Rosenkrans' team wasted no time. It immediately began canvassing conferences and scouring online resources for clues. It tapped into Web sources on the environment and got staffers to work the phones, gathering names of researchers working for Bristol-Myers. It even zeroed in on cities where BM had sponsored experimental trials of the substance.

Sure enough, BM had had been taking out recruitment ads in those areas' newspapers for cancer researchers—a sure sign that Bristol-Myers was stepping up its hiring of oncologists specializing in breast cancer. The next clue?

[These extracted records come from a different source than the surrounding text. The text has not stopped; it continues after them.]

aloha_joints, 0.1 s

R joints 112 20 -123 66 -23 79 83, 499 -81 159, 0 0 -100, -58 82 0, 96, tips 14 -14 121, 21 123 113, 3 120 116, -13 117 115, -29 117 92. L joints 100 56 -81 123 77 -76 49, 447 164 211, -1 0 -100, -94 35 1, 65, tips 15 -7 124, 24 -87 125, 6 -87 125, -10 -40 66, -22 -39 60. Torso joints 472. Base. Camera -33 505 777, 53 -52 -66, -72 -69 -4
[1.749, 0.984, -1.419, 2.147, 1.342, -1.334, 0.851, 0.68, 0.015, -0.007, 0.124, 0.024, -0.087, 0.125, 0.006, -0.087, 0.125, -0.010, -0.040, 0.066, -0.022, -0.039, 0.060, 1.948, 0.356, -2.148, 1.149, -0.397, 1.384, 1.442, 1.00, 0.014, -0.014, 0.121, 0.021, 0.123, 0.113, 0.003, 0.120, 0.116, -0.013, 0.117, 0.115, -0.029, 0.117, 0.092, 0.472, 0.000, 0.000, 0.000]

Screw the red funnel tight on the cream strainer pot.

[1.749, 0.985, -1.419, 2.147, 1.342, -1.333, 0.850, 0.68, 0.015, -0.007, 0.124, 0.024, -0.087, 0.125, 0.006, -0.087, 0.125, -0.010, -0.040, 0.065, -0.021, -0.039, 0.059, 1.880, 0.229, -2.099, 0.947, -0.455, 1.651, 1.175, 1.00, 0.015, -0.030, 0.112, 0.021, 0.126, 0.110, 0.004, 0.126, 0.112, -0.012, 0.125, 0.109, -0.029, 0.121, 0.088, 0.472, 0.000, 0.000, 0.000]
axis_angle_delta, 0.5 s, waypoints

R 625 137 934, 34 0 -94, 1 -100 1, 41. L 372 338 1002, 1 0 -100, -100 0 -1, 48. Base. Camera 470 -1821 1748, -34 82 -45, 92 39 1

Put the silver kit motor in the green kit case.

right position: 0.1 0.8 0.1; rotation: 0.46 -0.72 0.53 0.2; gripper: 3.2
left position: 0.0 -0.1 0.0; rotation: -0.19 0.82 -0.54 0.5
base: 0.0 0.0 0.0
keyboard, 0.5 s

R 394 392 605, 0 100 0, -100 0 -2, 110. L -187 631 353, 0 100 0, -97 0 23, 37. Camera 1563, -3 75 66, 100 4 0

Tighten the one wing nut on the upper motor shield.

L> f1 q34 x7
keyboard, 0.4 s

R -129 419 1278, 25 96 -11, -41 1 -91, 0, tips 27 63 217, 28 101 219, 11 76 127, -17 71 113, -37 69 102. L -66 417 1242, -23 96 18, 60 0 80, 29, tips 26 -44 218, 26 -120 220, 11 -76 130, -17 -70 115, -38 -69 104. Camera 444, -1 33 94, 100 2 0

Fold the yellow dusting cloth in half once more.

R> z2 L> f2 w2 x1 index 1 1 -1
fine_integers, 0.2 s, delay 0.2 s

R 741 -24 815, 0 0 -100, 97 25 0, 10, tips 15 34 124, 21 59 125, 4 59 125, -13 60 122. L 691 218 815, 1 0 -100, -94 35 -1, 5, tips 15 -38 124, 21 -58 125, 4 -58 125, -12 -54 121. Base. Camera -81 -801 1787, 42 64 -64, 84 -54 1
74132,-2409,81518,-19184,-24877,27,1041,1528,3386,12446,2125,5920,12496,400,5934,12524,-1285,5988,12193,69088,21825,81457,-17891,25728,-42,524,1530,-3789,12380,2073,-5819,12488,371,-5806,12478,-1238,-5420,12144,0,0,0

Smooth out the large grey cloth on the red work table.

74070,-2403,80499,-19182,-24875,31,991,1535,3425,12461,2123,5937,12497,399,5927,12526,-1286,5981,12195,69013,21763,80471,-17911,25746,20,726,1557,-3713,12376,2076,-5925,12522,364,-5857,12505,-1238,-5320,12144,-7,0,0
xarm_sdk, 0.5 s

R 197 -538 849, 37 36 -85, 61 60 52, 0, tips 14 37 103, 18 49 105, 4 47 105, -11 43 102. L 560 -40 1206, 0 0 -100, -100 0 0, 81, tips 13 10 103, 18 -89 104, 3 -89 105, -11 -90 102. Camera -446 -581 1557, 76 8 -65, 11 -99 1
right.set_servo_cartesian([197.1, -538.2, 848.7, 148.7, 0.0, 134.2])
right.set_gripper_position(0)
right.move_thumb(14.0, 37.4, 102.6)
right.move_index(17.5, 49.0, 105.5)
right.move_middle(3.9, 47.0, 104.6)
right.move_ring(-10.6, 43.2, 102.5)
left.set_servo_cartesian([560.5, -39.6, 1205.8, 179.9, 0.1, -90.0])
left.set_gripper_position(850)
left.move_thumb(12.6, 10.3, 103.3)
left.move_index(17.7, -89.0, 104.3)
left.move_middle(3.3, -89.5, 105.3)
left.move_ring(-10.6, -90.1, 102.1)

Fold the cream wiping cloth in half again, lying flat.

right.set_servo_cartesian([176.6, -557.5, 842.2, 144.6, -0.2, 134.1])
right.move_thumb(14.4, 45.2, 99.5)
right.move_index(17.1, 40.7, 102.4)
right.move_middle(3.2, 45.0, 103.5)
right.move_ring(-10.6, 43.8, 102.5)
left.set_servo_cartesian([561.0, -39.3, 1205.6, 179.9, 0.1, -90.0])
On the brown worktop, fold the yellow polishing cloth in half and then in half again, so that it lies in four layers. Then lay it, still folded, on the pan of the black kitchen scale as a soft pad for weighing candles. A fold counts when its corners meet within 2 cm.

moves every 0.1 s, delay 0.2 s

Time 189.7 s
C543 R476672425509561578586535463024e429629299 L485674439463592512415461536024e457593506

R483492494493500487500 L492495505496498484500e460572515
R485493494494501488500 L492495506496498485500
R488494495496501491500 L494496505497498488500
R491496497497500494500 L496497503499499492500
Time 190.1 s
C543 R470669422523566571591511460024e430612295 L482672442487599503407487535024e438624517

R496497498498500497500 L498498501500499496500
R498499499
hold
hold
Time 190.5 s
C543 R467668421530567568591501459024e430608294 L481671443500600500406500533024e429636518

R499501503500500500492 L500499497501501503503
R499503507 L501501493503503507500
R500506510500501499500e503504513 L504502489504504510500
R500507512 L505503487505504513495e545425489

From data discovered on financial Web sites and in the comments of Wall Street analysts, Rosenkrans' team discovered that BM was increasing its spending on its oncology group.

That was all Rosenkrans needed to hear: Senior R&D managers were ordered to speed things up, and ended up rushing Hycamtin to market in six months instead of 18—preserving SKB some $50 million in market share and millions in drug development costs. Says Rosenkrans, now global intelligence director at London-based pharma giant AstraZeneca plc: "The CIA, the National Security Agency and England's M15 used a form of CI to figure out what the Russians were doing. We can use it too."

SmithKline Beecham's tale of how competitive intelligence saved a company millions is no longer unusual. Indeed, one of corporate America's worst-kept secrets these days is that more and more companies, from Burger King to Nutrasweet to MCI, are spying—and have in-house operations to keep tabs on rivals. The number of large corporations with CI units has tripled since 1995, says the Society of Competitive Intelligence Professionals, and spending on CI is estimated to be around $12 billion annually—nearly double the amount spent just five years ago.

To be sure, data-diving isn't new. As far back as the 1970s, in a now-famous example of excess zeal, The Boeing Company discovered that a Russian delegation visiting one of its manufacturing plants was wearing crepe-soled shoes that would surreptitiously pick up metal shavings off the factory floor to determine the type of exotic metal alloys Boeing was using in its planes. And at Motorola Inc., the former chief of competitive intelligence used to work for the CIA.

But now, thanks to the Net and its ever-growing, low-cost reach and speed, nearly everybody's spying. In a May 2001 survey by marketing firm TR Cutler, Inc., 55 percent of U.S. manufacturing companies with fewer than 1,000 employees admitted to spying on competitors during the previous 12 months, using the Web and posing as potential customers to glean pricing and other competitive tidbits.